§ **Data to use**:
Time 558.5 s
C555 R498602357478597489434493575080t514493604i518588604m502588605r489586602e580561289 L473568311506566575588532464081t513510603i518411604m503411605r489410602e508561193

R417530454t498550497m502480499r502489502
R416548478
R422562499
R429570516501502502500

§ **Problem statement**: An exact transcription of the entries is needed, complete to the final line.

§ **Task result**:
Time 558.5 s
C555 R498602357478597489434493575080t514493604i518588604m502588605r489586602e580561289 L473568311506566575588532464081t513510603i518411604m503411605r489410602e508561193

R417530454t498550497m502480499r502489502
R416548478
R422562499
R429570516501502502500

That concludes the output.